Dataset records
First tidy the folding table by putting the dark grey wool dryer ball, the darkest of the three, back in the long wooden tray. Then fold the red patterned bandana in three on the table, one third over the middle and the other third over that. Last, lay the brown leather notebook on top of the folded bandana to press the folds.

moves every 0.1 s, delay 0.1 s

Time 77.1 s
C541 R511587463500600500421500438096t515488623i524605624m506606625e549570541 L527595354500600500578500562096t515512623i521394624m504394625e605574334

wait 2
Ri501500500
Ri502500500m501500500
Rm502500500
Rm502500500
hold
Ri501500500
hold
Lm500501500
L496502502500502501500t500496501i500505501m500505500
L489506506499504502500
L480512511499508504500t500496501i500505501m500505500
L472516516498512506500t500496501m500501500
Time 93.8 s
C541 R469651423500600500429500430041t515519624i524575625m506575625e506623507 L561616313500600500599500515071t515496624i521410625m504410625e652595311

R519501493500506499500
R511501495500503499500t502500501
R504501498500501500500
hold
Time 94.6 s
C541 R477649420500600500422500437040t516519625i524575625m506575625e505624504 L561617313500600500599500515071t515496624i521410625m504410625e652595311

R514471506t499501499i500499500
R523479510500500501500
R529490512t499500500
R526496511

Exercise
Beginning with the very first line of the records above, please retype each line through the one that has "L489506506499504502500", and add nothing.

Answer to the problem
First tidy the folding table by putting the dark grey wool dryer ball, the darkest of the three, back in the long wooden tray. Then fold the red patterned bandana in three on the table, one third over the middle and the other third over that. Last, lay the brown leather notebook on top of the folded bandana to press the folds.

moves every 0.1 s, delay 0.1 s

Time 77.1 s
C541 R511587463500600500421500438096t515488623i524605624m506606625e549570541 L527595354500600500578500562096t515512623i521394624m504394625e605574334

wait 2
Ri501500500
Ri502500500m501500500
Rm502500500
Rm502500500
hold
Ri501500500
hold
Lm500501500
L496502502500502501500t500496501i500505501m500505500
L489506506499504502500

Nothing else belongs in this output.